Blanco expected it to be the obituary of Chavez and was startled when he read the article that appeared in the Free Lance on Jan. 18, 1968.

“He handed it to me, and I said, ‘He made it, he’s alive,'” Blanco said. “Then this spring I was thinking a lot about him, and I had a friend in New Mexico and asked him, do you have those computers nowadays where you can find people?”

The search was successful, and after a little more investigating Blanco called the Chavez residence and spoke to Chavez’s wife, Espie.

He told her who he was and asked that when Chavez return home from work that she tell him to call this number, but not who it was he was calling.

“Cooks called me when he got off work and said, my wife says to call, but I don’t even know who I’m talking to,” Blanco said. “I said, Cooks, I need a haircut.”

While in Vietnam, Chavez would utilize his barber skills and give his fellow soldiers haircuts. There was an instance during the war when Chavez was giving Blanco a haircut and they fell under attack, Chavez said.

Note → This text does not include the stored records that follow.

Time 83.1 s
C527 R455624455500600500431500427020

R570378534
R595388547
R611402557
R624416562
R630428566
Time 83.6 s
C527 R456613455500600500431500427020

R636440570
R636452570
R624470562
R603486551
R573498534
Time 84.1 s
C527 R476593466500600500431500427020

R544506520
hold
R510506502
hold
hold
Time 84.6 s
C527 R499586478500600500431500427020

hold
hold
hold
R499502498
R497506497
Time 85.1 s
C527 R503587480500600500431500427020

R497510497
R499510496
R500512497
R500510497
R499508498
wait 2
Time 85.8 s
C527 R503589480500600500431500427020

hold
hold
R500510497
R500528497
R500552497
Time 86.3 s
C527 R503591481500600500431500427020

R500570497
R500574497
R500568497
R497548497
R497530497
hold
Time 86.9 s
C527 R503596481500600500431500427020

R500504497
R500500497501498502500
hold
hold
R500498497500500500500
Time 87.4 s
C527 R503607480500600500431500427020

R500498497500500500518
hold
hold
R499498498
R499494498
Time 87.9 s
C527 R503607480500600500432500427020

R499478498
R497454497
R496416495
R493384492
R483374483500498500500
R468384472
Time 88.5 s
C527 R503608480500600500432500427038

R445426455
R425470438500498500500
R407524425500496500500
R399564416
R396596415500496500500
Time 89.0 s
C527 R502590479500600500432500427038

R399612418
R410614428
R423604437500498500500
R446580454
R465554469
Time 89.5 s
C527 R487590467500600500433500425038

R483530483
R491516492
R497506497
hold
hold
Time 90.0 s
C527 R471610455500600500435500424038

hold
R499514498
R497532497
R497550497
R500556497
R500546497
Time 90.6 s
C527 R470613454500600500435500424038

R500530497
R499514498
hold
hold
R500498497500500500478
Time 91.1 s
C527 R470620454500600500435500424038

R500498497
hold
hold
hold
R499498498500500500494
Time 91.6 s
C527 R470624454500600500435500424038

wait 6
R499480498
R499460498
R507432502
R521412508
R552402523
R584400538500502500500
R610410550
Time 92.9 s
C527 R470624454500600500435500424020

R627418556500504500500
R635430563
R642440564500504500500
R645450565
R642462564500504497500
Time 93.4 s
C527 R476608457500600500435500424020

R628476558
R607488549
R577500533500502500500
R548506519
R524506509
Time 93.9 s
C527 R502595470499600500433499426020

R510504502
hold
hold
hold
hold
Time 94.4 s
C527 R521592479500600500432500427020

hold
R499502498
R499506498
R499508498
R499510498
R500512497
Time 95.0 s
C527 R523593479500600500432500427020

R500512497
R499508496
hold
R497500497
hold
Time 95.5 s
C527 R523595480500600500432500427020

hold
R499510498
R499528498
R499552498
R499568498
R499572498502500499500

“Everybody ran to the fox hole and (Blanco) yells, ‘Hey Cooks, when these stupid guys stop shooting at us do you think you can finish my haircut?'” Chavez said. “This guy was the heart of the company – you can hear rounds going off and he yells, ‘anybody else need a haircut?’ ”

When Blanco asked Chavez for his long-overdo haircut, Chavez responded he didn’t do that anymore; he now works for PG&E.

But Blanco insisted that he needed a mohawk, a style Chavez fashioned for Blanco during their tour.

“He said, ‘Who is this?’ and I said, ‘You were in Nam in

’67?’ ” Blanco said. “He started naming off a bunch of guys and finally I said no, it’s Blanco.”

Chavez was so excited that Blanco had to hold the phone away from his ear, he said.

“I couldn’t believe it,” Chavez said. “It was awesome, I knew I had a friend for life – we’re like brothers.”

After reuniting for the first time in New Mexico in September, Chavez invited Blanco to visit him in his hometown of San Juan Bautista. Blanco made the trip to Chavez’s home in late October. He met Chavez’s family – his life far from the jungles of Vietnam.

Being part of the Vietnam war was an experience that changed both men drastically. Neither one has any regrets, though.

“When you’re young, you don’t really stop to think,” Blanco said. “You say, well I got drafted, I’ll see the world. You have to do it for your country – it’s the best country in the world.”